И вот настал тот момент, когда и Европе, и Турции предстояло заплатить за свои грехи оптом, так сказать, по Гамбургскому счету.
– Итак, товарищи, – с серьезным видом сказал Рокоссовский, – советские командование поставило перед нами задачу – после объявления войны турецкой республике нанести удар по ее вооруженным силам и, освободив оккупированный пятьсот лет назад Константинополь, овладеть Черноморскими проливами Босфор и Дарданеллы. Точно так же, как это сделали наши товарищи, разблокировавшие Балтийскому флоту выход в Северное море, мы должны разблокировать Черноморскому флоту в море Средиземное и сделать так, чтобы больше ни один враг не смог проникнуть через Черноморские проливы к нашим берегам. Для этого у нас есть все необходимое, и грех будет не оправдать оказанное доверие. Ультиматум турецкому правительству поступил вчера на рассвете, дав президент Инёню трое суток на размышления. На такие ультиматумы отвечают либо сразу, либо не отвечают совсем, поэтому уже сейчас мы понимаем, что наш ультиматум будет отвергнут, и за Константинополь, Босфор и Дарданеллы придется сражаться…

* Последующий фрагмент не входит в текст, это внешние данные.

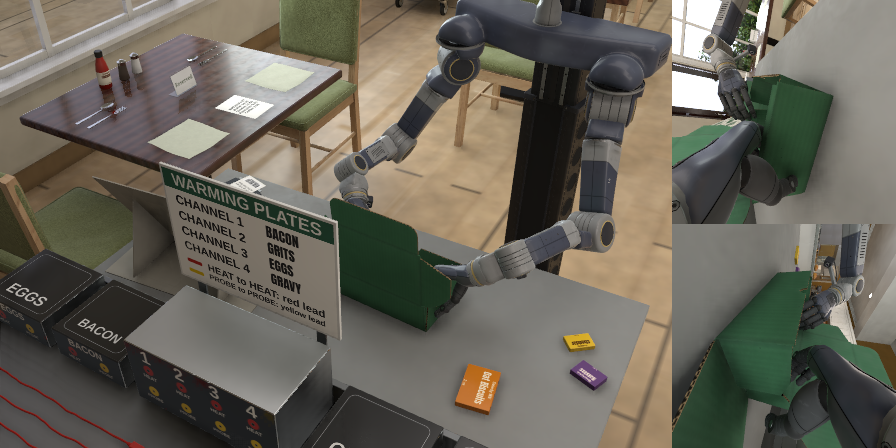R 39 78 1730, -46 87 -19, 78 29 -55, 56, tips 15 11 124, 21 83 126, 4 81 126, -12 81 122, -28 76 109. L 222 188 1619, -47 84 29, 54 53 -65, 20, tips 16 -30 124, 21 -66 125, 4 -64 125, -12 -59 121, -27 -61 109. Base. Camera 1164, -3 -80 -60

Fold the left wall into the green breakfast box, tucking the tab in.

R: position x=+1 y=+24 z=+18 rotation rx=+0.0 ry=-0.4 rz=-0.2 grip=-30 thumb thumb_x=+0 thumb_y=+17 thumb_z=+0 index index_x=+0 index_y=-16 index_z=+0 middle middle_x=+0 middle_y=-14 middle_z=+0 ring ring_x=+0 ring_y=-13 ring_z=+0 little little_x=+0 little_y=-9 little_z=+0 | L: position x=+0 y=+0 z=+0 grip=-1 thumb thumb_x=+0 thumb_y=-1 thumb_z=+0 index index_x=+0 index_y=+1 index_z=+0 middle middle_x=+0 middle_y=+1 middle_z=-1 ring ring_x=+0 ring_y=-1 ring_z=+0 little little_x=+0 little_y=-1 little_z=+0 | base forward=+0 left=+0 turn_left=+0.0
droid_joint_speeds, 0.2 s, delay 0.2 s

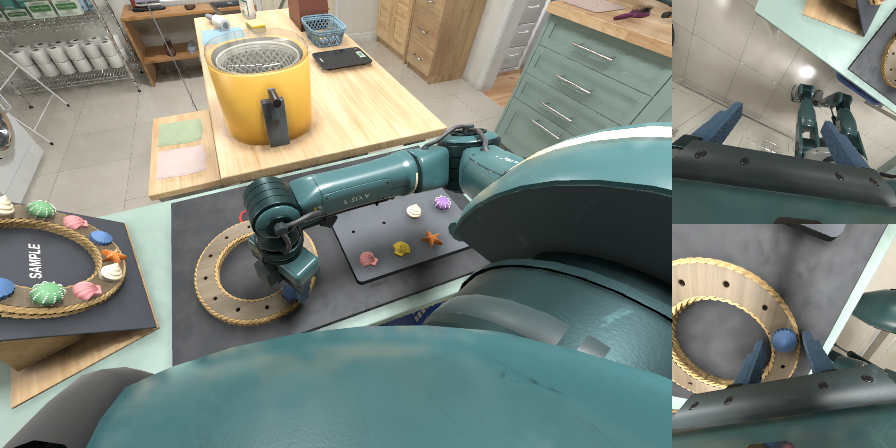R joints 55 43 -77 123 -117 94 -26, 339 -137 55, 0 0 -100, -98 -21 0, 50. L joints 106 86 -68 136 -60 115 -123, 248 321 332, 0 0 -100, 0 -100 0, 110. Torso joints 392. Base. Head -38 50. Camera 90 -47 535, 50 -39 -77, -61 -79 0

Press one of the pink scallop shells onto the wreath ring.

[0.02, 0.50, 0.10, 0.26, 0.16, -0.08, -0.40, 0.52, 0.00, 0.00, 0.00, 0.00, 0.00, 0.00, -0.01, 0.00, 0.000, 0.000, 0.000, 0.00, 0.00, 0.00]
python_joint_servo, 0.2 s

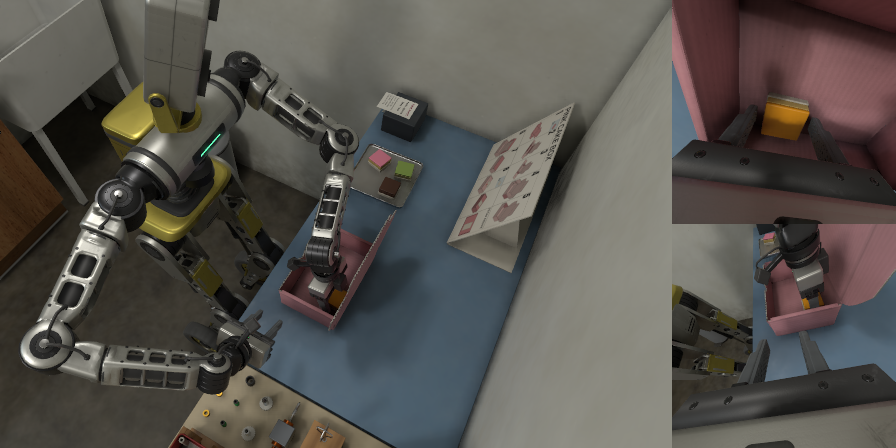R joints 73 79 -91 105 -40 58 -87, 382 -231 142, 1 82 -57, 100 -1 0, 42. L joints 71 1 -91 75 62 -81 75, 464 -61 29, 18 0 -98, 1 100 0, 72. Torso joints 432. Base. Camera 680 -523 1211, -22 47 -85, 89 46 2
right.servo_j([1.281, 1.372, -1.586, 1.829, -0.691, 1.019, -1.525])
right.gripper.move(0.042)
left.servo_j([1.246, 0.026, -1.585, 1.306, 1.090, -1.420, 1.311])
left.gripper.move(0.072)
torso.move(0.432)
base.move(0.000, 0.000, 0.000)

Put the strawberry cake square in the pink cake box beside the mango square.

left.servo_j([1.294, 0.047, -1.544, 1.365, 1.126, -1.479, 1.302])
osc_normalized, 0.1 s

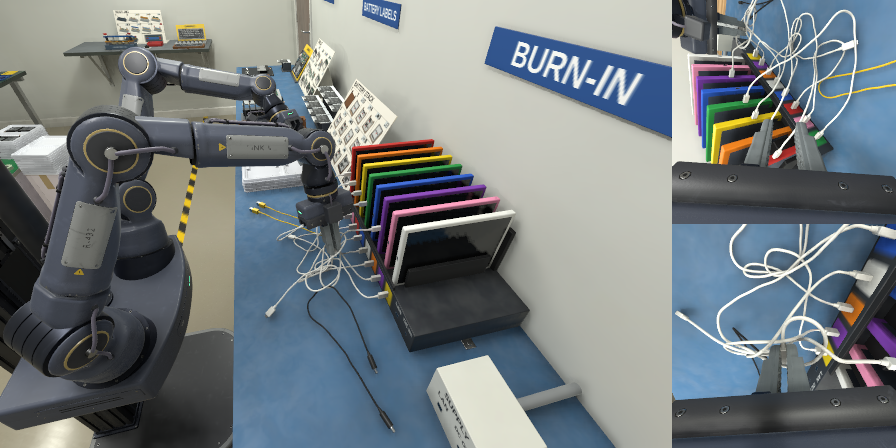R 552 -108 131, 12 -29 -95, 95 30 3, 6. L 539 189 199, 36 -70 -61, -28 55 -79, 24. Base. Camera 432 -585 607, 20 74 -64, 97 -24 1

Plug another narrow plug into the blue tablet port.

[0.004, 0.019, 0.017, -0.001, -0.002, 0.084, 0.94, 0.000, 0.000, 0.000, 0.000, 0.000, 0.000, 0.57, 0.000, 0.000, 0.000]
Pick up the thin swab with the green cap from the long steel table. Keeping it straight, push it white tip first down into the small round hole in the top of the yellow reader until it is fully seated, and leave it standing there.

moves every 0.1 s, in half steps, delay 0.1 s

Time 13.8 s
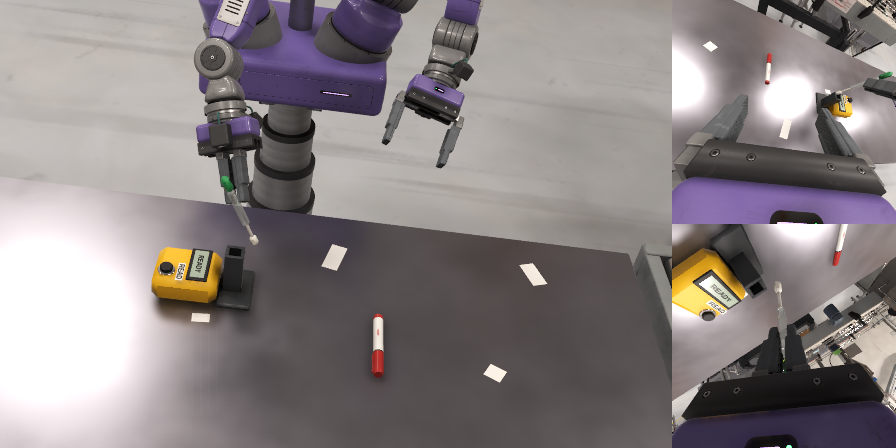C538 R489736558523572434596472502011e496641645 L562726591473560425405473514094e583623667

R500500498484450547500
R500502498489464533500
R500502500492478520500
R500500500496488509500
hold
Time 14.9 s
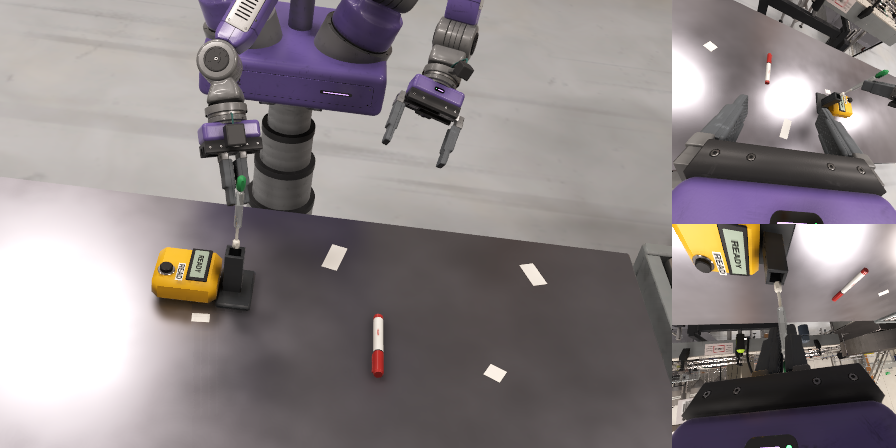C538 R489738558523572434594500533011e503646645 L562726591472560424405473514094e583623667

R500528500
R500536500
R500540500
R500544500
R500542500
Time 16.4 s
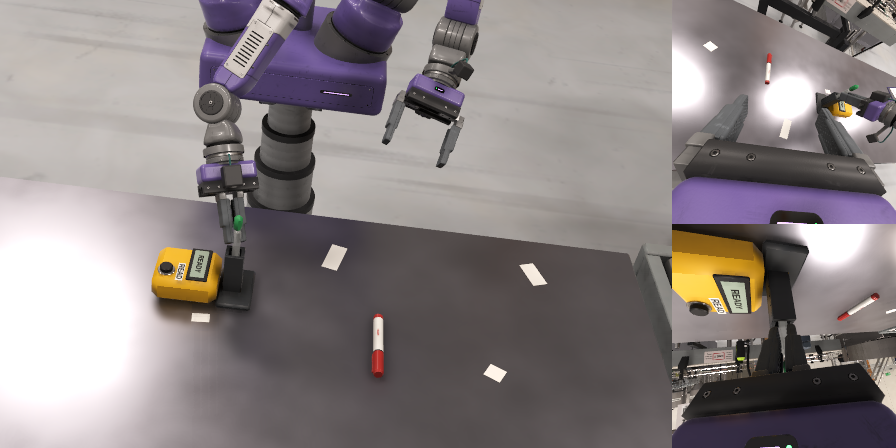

После этих слов в помещении штаба наступила звенящая тишина. Все присутствующие на этой встрече генералы – вне зависимости от того, в какой армии они служили раньше и в какой сейчас – понимали важность исторического момента, но для двоих из них этот день в любом случае носил особенный характер.
Для генерала болгарской Армии Владимира Стойчева, лихо надвинувшего козырек фуражки на один глаз, это было предвкушение момента национального торжества, нечто вроде публичного убиения и погребения престарелого Змея Горыныча, после чего для его народа начнется украсно украшенная, лепая со всех сторон жизнь. Исторический союз с Германией, куда Болгарию втравила ее европейски образованная элита, не решал этот вопрос вовсе, ибо на протяжении почти всей своей истории Турция по большей части была надежным антироссийским оплотом, а редкие периоды российско-турецкой дружбы воспринимались в Европе как исторические недоразумения. И вот теперь именно болгарская армия, вкупе с русскими братушками, поставит последнюю точку в существовании этого страшного и уродливого госудобразования, веками жиревшего на крови и слезах соседних народов.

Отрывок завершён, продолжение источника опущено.